Francisco J. Otero
Almagro
Shakespeare ha dibujado la historia, fijando patrones y arquetipos. Pasa con las hadas, que son lo que son desde Sueño de una noche de verano. Pasa con Eduardo VI (en tres partes) y, por supuesto, con su continuación, este Ricardo III con el que Shakespeare empieza a atisbar el camino que lo separaría de sus contemporáneos para llevarlo al Olimpo donde se encuentra ahora. Ricardo III, del que nos habló Steve Berkoff en este mismo Festival de Almagro en ‘Shakespeare’s villains’, prefigura a todos los demás personajes centrales de la colección que nos ha regalado Shakespeare para que los disfrutemos: es su antepasado, algo menos sutil, algo más cruel de lo necesario, paródico y exagerado.

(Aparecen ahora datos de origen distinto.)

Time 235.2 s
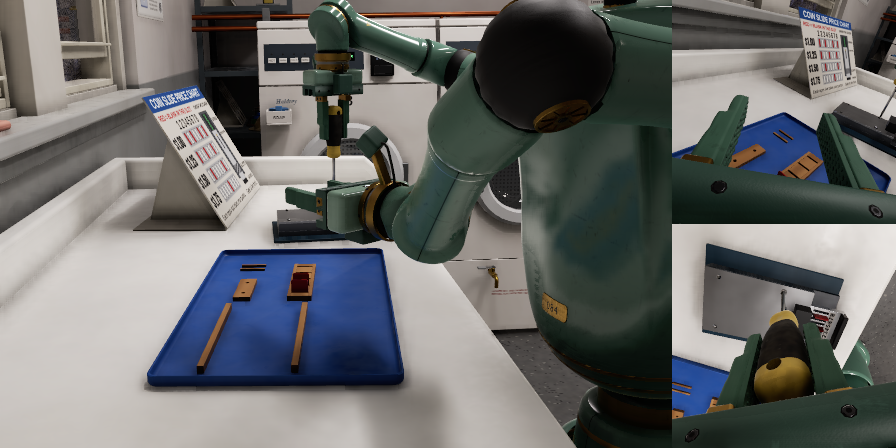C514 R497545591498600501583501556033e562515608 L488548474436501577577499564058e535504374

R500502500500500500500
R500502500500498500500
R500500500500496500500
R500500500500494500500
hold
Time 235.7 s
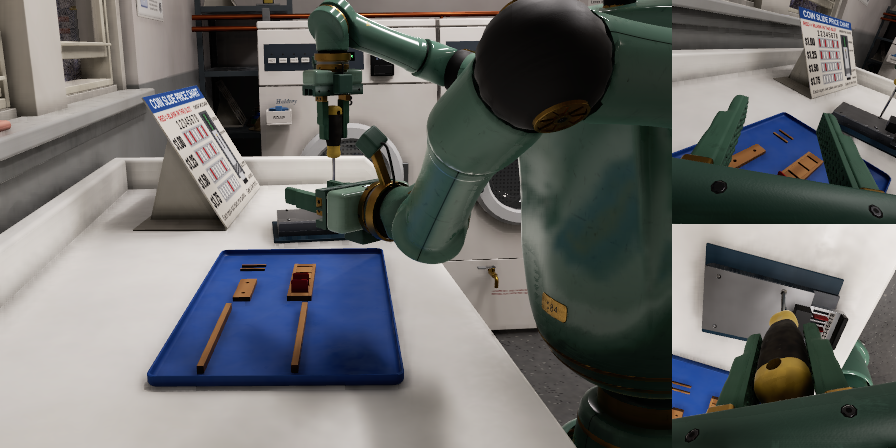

Vasco reconoce todas estas características y las pone sobre el escenario de la Antigua Universidad Renacentista de Almagro, como antes lo hizo en Alcalá, Olmedo o Niebla. Y lo hace bien, de menos a más, sobre los contrahechos hombros de Arturo Querejeta, que diseña un personaje naturalmente malvado. Este Ricardo III todavía no dialoga consigo mismo, como lo harán Hamlet, Macbeth u Otelo. Todavía monologa, pero lo hace maravillosamente, extendiendo su nube gris bajo el magnífico sol de York.
La obra funciona especialmente bien cuando Ricardo III pasa a primer plano, cuando le sostiene la mirada José Vicente Ramos (menos como Eduardo y más como uno de los asesinos y sobre todo cuando interpreta a Catesby) o en las escenas panorámicas. Los interludios musicales, pegadizos, son uno de los aciertos de una producción vertiginosa, que cuenta la historia del tirón, sin necesidad de cambios importantes en el escenario, con dos escenas desarrollándose de manera simultánea, matando sumariamente personaje tras personaje, sin subrayados. Ricardo III es una de los textos más largos de Shakespeare y, sin embargo, en apenas una hora y cuarenta minutos frenéticos queda resuelta la historia de este rey al que ladran los perros por su aspecto. Por cierto, que hace un par de años, en el Off, los hermanos Alzate nos trajeron desde Colombia ‘Bloody dog’, un Ricardo III hecho con bombillas, aún más vertiginoso.
No es el Ricardo III de Noviembre Teatro que dirige Eduardo Vasco una versión definitiva, no es una obra completamente redonda, pero se le acerca mucho. Le sobra, quizás, la acentuación en la interpretación de los responsables (el mismo Vasco y Yolanda Pallín), como cuando, tápense los ojos, que va un “spoiler”, al final, tras pedir el caballo, al que le quitan el reino vaya usted a saber por qué, Richmond, triunfante, fundador de la larga estirpe de los Tudor reinantes, clama por su victoria y su rostro, su cuerpo, comienza a parecerse al perfil de Ricardo, la mano inútil, símbolo de la perversión del poder. La grandeza de Shakespeare es, siempre, su ambigüedad. Con ella nos abruma y no conviene simplificarla eligiendo un solo camino de los muchos que se abren ante nosotros.
Pero quitándole allá estas y otras pajas, Ricardo III hace disfrutar contemplando la perversa figura del último de los Platagenet y permite comprobar cómo ya estaba plantada la simiente de todo el esplendor shakesperiano posterior. Después de algunos pasos no tan firmes, Vasco se reencuentra con su mejor versión para ponerle a Ricardo III la cara de Arturo Querejeta. Merecidos, pues, los muchos aplausos que se llevaron los actores al terminar la función en la abarrotada Antigua Universidad Renacentista.